The multiplayer mode consists of two to four dinos on the same screen competing to get all of his/her same-colored eggs first, and players can either attack or protect each other (though power-ups indiscriminately hurt anyone that is in the way regardless). Many stages feature no walls, so characters can travel off the edge of the grid-like islands and plunge into the sea if they are not careful. The Trogs themselves are subject to all hazards the player is; they can even be taken out by their own wheels, fire and pits to comic effect. Trogs can be one-hit punched, to the side of the head, as they approach the screen edge resulting in them falling into the sea, with bonus points rewarded to the player.

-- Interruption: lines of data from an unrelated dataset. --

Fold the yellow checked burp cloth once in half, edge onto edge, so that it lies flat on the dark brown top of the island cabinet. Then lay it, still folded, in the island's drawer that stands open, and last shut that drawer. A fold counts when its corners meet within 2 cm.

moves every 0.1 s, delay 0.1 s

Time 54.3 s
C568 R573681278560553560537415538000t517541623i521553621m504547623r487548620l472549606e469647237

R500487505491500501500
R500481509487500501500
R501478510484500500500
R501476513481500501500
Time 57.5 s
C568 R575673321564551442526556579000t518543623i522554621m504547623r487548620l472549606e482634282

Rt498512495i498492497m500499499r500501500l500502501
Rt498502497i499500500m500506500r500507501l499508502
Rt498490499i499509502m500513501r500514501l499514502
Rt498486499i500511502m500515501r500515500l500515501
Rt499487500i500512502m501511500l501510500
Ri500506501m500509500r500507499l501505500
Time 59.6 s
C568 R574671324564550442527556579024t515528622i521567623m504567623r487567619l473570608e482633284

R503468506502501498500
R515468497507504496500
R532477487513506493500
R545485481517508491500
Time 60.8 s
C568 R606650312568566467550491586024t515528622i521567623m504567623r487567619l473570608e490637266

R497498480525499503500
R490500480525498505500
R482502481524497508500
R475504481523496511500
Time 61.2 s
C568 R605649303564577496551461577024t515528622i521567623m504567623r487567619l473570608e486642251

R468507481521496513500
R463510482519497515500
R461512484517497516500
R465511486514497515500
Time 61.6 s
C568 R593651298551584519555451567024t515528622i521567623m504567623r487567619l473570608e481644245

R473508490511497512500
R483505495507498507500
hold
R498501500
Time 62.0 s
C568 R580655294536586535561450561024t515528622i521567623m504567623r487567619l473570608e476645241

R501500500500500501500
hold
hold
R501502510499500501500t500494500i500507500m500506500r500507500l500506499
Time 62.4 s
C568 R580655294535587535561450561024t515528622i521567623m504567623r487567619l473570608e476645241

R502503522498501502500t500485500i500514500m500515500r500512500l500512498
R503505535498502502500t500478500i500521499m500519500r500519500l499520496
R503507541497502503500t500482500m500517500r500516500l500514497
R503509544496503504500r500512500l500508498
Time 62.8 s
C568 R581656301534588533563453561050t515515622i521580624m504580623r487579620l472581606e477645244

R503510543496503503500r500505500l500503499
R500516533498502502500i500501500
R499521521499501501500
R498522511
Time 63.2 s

There are three levels of difficulty: Easy, Advanced and Expert (although the arcade operator can set the difficulty in the operator menu to make the game more difficult on easier levels, without the player's knowledge of the true global difficulty). Advanced Mode rewards a 200,000 level bonus and Expert rewards a 400,000 level bonus. As the levels progress, the cavemen become smarter and invent new ways to capture the dinosaurs. They eventually create fire pits and wheels to burn and flatten, respectively, the character and springs to bounce themselves all over the screen. Catapults and transportation chambers in latter stages help evade these attacks, however these are also usable by the Trogs resulting in some tactical gameplay options.

== Development==

Revision 4.00 version screenshot

Trog was co-designed by George N. Petro and Jack E. Haeger, who worked on previous Midway releases such as NARC. Jack Haeger also created the artwork and "Playmation" graphics, in which character models were created with clay animation. George Petro and Kurt Mahan worked as programmers, with composer Chris Granner scoring the soundtrack and created the sound effects. Other members also collaborated in the project. The original concept, dubbed "Revision 4.00", was more of a puzzle/strategy game consisting of players controlling a hand which would lay bones to guide their corresponding dinosaur in the right path. However, this idea was heavily panned and ridiculed during testing, with one tester allegedly defacing one of the cabinets to add an "R" to the label of the bone button. Due to poor reception, Midway considered canceling the project altogether but was given a second chance for two reasons: The first one was because Haeger had already spent so much of the budget on the clay animation and the second reason was because one of the testers suggested turning it into a Pac-Man clone.

== Release ==
Trog was first released in arcades by Midway in North America in March 1990 and later in Europe by Williams in February 1991. In 1990, a faithful conversion of the game by Software Creations was released for DOS computers. However, the DOS version only supports two players instead of four, featuring Bloop and Rex as playable characters. In October 1991, the title was then ported to the Nintendo Entertainment System by Visual Concepts and first published by Acclaim in North America and later in Europe. The NES version has a number of key differences such as visuals and sound, two-player support with Bloop and Spike as playable characters instead of four, among other changes.

== Reception ==

Mark Caswell of Zzap!64 gave the original arcade version of Trog an overall positive outlook. The Nintendo Entertainment System conversion was met with positive reception from critics.

Review scores
| Publication | Score |
|---|---|
| Nintendo Power | (NES) 2.8/5.0 |
| Aktueller Software Markt | (NES) 8/12 |
| Consoles + | (NES) 70% |
| Hobby Consolas | (NES) 93/100 |
| Mean Machines | (NES) 74% |
| N-Force | (NES) 88% |
| Play Time [de] | (NES) 62% |
| Total! | (NES) 67% |
| Video Games | (NES) 71% |

==Legacy==
Trogs arcade cabinet makes a brief appearance in the 1991 film Terminator 2: Judgment Day. Characters from the game make appearances in later Midway titles. In Revolution X, one of the Trogs appears as a shootable "easter egg". In CarnEvil, a Trog can be found in the "Freak Show" portion of the game as an attraction on the background frozen in a block of ice labeled "Frozen In Time!", while the dinosaur characters also appear as enemies in the "Rickety Town" level. Said game was also conceptualised and directed by Haeger.